I don’t want to make a fool of myself, for a slip-up—anyhow, but the question has come to surface, “Did Judas love Jesus?” To say otherwise, or even maybe, is an offence, of course he did. But how do you force a person’s hand who is not listening? Remember he is a man of his day. If he didn’t love Jesus, after receiving his thirty pieces of silver, he would not have thrown them away, and then he would not have sunk into a dreadful depression, nor would he have committed suicide. He was not guilty of blasphemy, rather a different offence, perhaps he loved power more than anything, or perhaps he loved the power Jesus could have, and he’d be part of it.
History has sat on a nice sofa chair talking about Judas as if they knew him each and everyone, for years and years, personally, and left out the psychological man, for the spiritual: and in so doing, bluffed it through, never finding out the real man behind the mask, they’ve been like lame cows.

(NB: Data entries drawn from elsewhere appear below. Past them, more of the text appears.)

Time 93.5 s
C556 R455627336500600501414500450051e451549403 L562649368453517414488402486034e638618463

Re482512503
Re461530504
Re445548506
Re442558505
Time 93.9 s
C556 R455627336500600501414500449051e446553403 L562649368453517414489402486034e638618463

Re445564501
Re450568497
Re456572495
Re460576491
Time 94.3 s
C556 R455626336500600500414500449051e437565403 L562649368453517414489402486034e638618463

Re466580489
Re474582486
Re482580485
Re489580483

The mind, Judas labored with his ambition—psychologically and with his spirit— he was of both fibers (perhaps he forgot happiness was or is a byproduct, not a divine attribute), in saying this, the next question that comes up is: “Was Judas trying to force the hand of God?” In essence, was he trying to take change of the world through his son? Or trying to get a piece of it ahead of time? And if so, who would be Jesus’ right hand man? And did Judas think: ‘Look here, I got a chance to be by the Father and Holy Spirit, the whole Godhead!” Perhaps so, and perhaps to degrees, whose to say.
Vanity and self-interest, which are part of the fiber of man, part of the original sin man inherited, is stronger than the whims of the devil himself.



Other Questions

Other questions that have come up have been: “Was Judas’ act predestined, or preordained? Well, whatever the case may be, it didn’t need to be. Perhaps Judas was plan B. that became plan A. It all depended on—I believe availability and usability. Although the time this all took place I do trust was preordained, it was a perfect time, a time of much construction, especially roads, by Rome, whom ruled the known and civilized world.

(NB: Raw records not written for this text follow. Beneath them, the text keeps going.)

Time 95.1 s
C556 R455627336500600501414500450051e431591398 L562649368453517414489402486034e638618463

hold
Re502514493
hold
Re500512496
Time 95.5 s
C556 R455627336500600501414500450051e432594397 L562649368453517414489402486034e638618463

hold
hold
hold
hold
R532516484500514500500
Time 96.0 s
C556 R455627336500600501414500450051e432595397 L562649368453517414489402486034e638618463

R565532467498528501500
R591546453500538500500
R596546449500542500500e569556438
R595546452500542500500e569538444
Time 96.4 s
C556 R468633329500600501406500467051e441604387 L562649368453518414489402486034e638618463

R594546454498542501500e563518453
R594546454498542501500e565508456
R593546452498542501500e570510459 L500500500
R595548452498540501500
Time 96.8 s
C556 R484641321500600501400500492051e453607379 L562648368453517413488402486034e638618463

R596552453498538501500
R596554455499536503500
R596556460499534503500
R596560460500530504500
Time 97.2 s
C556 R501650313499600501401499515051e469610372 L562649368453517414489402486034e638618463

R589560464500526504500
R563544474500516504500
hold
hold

Most of us think all the bible facts have come to light, when in-between these sacred books within the two canons, much is hidden to be revealed later, as if many parts are written in invisible ink. For each decade, generation, century has its own make up—its own needs, its own language you might say, and that is why the bible can speak from two-thousand years ago, to the contemporary man and woman of today.

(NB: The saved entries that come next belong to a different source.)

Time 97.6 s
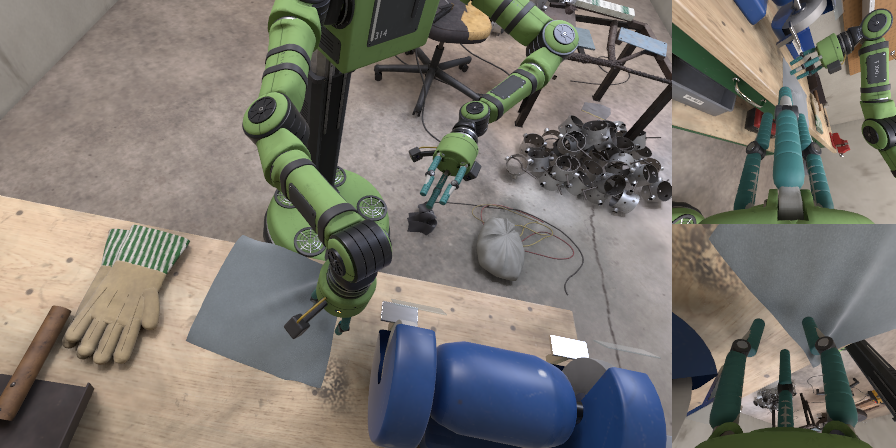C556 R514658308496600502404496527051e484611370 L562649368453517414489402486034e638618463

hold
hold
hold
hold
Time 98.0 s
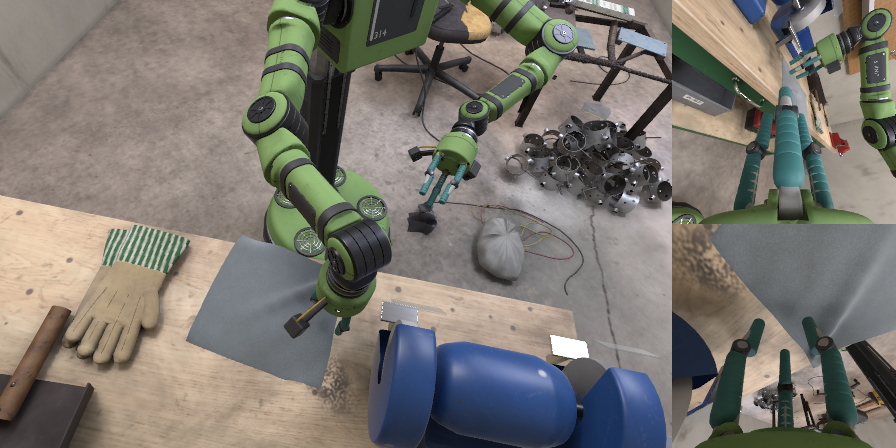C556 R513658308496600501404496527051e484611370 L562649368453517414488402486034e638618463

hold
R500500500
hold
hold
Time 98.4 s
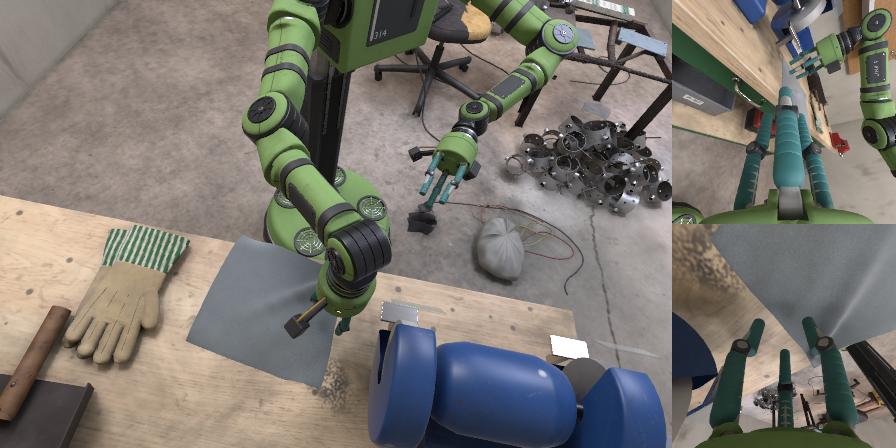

The last question, “Did Judas commit the unpardonable sin?” If he did, he’s in hell, if he didn’t, well fine, then most likely he’s been pardoned. It’s a questioned to be reckoned with. He did believe who Jesus Christ was, the gospel in essence, which is: who Christ was, and what did he do, and why did he do it. In this he just got his values crossed I do believe. But for the second part, did he blasphemy the Holy Spirit? If he did, he’s down yonder. But how would he have done that? I can think of one way, by the act of treason, and if indeed he wanted to be on one side of Jesus, this was impossible, because Jesus even told John’s mother, it was impossible, because He was on one side of the father, and the Holy Spirit on the other, so was Judas trying to kick the Holy Spirit off the throne, or out of the Godhead, if indeed he was, that come under the unpardonable category.